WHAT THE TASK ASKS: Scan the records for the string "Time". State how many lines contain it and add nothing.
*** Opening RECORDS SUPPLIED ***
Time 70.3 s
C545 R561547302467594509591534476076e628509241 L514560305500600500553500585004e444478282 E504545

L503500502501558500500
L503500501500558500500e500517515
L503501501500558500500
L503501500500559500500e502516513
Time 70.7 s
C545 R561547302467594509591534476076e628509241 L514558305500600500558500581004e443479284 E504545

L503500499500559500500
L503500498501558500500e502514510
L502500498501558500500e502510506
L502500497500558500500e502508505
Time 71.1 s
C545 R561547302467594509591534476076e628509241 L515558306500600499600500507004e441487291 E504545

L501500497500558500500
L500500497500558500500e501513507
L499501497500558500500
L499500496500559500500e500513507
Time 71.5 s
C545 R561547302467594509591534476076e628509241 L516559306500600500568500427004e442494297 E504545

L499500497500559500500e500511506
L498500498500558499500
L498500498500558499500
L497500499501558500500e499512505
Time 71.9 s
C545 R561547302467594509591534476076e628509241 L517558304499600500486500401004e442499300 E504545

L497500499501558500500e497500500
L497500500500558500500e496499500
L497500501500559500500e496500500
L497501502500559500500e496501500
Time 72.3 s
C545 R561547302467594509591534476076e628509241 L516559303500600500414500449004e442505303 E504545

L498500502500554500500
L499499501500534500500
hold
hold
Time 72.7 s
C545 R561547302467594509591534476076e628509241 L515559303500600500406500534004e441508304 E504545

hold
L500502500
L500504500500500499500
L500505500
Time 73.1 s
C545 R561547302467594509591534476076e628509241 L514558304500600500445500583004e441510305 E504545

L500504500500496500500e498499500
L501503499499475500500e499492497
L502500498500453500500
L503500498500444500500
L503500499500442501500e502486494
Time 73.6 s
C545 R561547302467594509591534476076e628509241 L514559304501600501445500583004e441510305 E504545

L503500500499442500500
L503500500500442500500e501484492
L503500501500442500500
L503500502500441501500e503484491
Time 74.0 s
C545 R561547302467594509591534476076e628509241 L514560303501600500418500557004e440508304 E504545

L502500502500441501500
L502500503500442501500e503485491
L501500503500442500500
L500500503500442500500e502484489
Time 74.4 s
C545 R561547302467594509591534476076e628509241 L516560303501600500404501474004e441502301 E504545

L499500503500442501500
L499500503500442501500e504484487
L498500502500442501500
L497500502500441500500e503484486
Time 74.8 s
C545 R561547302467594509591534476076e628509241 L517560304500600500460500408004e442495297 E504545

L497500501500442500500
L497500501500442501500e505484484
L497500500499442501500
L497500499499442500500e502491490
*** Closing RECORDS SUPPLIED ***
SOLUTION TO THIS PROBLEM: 12